We defined our work’s main objective using the goal-question-metric approach [8] to be “study the maintainability of evolving open-source software using quantitative software quality models”. We refined our stated objective into four research questions. They serve to guide the analysis phase of the study, as well as to provide an in-depth view when compared with our previous work [34].

RQ\(_{1}\): What is the Correlation between Application size and Maintainability? In our previous work [34] we have disproved the naïve expectation that lower maintainability is reported for larger applications. However, we employ \(RQ_{1}\) to ensure that maintainability scores reported using the proposed quantitative models are not excessively influenced by software size. While in our previous work [34] we have examined this relation using the number of classes as a proxy for system size, we extend our investigation to cover the number of packages, methods and lines of code. We aim to employ system size measurements in order to study their effect on reported maintainability, as both the MI and ARiSA models include class and line counts in their assessment.
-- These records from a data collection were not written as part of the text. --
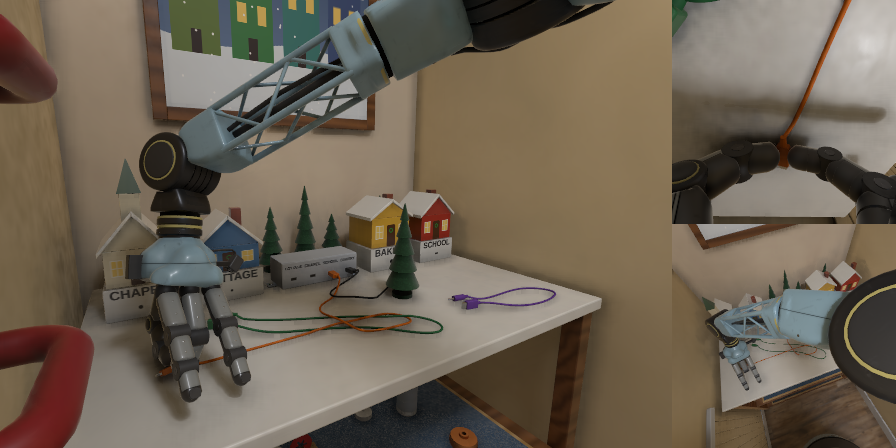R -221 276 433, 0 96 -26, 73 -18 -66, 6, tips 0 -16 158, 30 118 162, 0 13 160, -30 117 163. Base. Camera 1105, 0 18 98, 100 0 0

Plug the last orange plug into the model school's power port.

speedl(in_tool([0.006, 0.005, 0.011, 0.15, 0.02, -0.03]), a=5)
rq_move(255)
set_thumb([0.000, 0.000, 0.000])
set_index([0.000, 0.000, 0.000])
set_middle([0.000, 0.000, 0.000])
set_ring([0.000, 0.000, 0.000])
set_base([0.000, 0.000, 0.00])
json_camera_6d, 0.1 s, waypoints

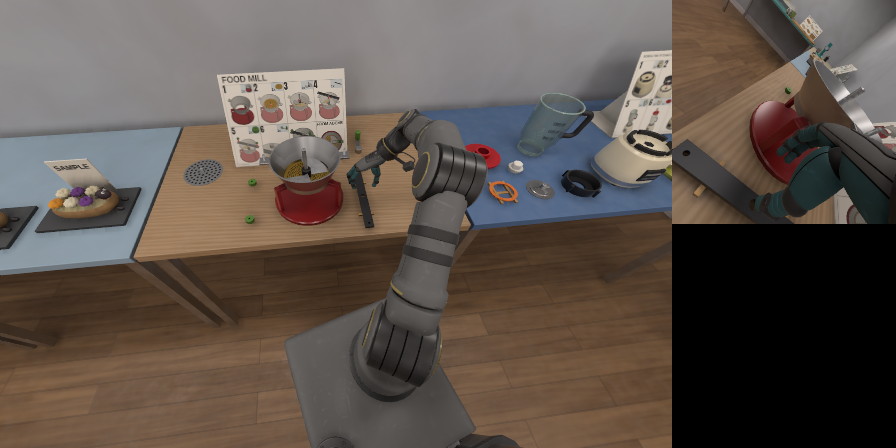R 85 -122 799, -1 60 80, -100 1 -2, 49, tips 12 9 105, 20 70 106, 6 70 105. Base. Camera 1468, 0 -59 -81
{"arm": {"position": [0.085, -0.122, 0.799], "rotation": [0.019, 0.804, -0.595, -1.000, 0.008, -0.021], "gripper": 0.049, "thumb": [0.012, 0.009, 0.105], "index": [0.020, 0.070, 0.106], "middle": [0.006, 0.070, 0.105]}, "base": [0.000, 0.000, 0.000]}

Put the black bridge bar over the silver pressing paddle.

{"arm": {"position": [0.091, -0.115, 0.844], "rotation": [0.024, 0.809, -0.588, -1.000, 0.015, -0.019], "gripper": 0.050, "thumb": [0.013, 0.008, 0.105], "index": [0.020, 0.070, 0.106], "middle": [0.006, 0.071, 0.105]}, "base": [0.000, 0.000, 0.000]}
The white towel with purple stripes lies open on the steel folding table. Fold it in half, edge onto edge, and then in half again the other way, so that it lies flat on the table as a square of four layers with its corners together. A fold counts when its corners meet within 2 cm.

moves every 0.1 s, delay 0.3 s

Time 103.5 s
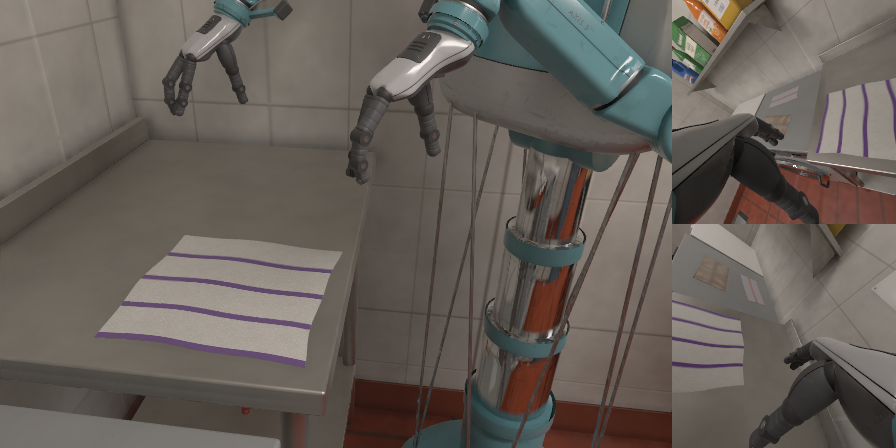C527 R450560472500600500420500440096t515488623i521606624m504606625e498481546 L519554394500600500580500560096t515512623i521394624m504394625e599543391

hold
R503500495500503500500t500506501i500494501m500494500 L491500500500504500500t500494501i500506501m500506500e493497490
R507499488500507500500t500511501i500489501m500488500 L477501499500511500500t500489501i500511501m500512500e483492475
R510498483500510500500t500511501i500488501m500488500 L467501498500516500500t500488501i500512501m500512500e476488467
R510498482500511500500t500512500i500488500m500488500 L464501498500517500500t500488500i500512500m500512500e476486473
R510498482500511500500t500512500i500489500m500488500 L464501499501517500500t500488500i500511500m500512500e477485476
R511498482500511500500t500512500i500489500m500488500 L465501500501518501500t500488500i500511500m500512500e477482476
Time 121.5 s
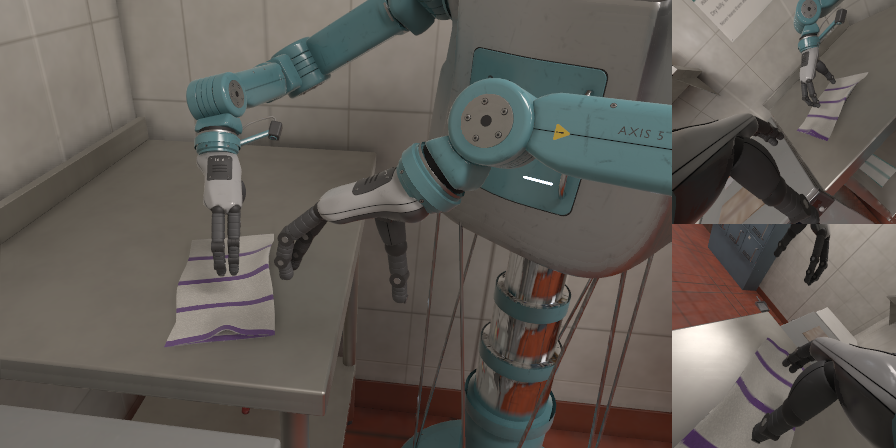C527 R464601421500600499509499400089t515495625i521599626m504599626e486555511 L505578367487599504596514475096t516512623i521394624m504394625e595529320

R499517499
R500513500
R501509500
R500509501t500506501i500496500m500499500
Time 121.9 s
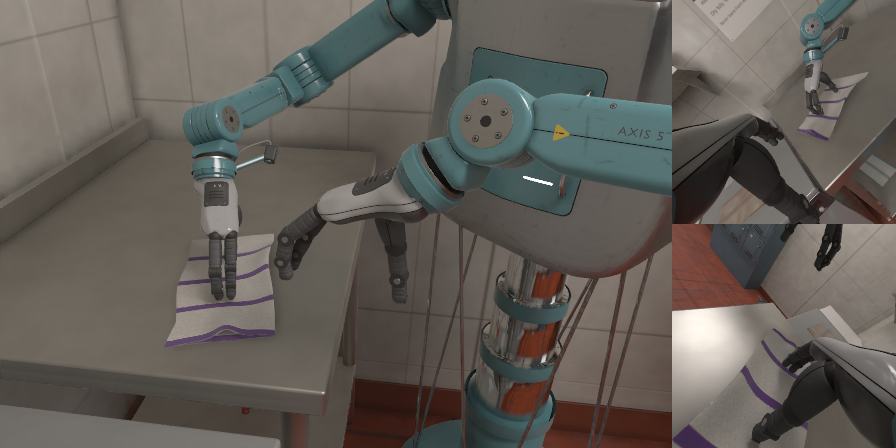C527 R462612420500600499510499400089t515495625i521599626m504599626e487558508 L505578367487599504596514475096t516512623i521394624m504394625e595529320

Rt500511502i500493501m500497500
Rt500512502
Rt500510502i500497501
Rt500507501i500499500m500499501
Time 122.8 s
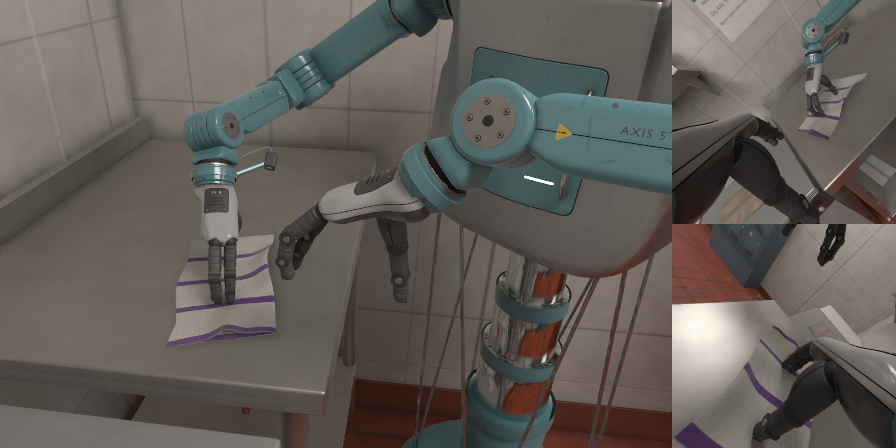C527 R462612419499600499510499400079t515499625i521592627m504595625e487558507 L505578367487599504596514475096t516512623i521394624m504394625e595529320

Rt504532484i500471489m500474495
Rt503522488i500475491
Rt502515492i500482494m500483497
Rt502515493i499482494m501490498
RQ\(_{2}\): What Drives Maintainability Changes between Application Versions? In our previous study we identified important changes in the maintainability scores reported for the target applications. We expect the answer to \(RQ_{2}\) will help us identify the rationale behind the large changes in maintainability reported in each of the target applications studied in our previous work. We aim to triangulate collected data [40] by carrying out a cross-application examination. We expect this will facilitate identifying common causes and help alleviate external threats to our study. In order to properly contextualize observed changes to maintainability, we carry out a detailed manual source code examination.

RQ\(_{3}\): How are Maintainability Changes Reflected at the Package Level? We employ \(RQ_{1}\) in order to study the relation between reported maintainability and software size, each measured according to several quantitative metrics. Then, the answer to \(RQ_{2}\) helps determine the amplitude and rationale behind the reported changes. We take the following step via \(RQ_{3}\), where we carry out a finer grained analysis at package level, in order to improve our understanding of the impact software evolution has on application component maintainability.
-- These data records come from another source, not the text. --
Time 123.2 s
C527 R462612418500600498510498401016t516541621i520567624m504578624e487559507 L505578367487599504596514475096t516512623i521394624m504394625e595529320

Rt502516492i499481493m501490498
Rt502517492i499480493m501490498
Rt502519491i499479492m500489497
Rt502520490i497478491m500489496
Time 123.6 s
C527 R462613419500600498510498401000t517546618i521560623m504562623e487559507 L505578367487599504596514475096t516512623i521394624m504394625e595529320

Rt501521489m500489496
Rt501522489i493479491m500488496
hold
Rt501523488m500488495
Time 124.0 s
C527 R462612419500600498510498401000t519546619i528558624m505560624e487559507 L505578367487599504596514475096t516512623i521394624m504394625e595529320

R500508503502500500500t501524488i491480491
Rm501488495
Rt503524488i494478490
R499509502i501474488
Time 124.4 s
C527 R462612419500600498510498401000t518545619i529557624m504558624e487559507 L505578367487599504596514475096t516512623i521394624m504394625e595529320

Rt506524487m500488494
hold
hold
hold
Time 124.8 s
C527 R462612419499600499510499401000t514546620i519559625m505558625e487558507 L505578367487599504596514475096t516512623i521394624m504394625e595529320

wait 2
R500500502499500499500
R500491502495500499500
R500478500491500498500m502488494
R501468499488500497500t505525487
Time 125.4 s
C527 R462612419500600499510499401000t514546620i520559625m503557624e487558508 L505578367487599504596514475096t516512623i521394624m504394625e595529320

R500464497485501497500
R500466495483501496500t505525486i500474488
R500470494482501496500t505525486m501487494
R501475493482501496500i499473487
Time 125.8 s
RQ\(_{4}\): What are the Strengths and Weaknesses of the Proposed Maintainability Models? In our previous research we determined the TDR to be the most relevant quantitative model from a software development perspective [34]. However, we also discovered that both the ARiSA model and the MI can provide actionable information in the right context. This is especially true since the ARiSA model was created for class-level usage, while the MI works from system down to method levels. As such, as part of our data analysis we examine our answers to \(RQ_{2}\) and \(RQ_{3}\) and highlight the insight that each model can provide together with its drawbacks.

Table 2. Information about the earliest and latest target application versions in our study.

5.2 Target Applications

Since the present paper builds upon and expands our previous research [34], we maintained our selection of target applications. In this section we reiterate our rationale and briefly discuss inclusion criteria. Our main goal was to select a number of complex, widely-used and open-source applications that facilitate evaluating maintainability in the context of software evolution. Previous empirical research in open-source software has shown that many of these systems go through development hiatuses, or are abandoned by the original developers [5]. In other cases, available source code is incomplete, with missing modules or libraries, or contains compile errors [6]. Other applications include complex dependencies which are required to compile or run them, such as Internet services, database servers or the presence of additional equipment.

Taking these considerations into account, we set our inclusion criteria to applications with a long development history and no external dependencies. In order to allow comparing results across applications and in order to alleviate external threats to our study, we limited ourselves to GUI-driven applications developed using the Java platform.

Fig. 2.
figure 2

Size and release date information for FreeMind (top), jEdit (middle) and TuxGuitar (bottom) versions included in our study.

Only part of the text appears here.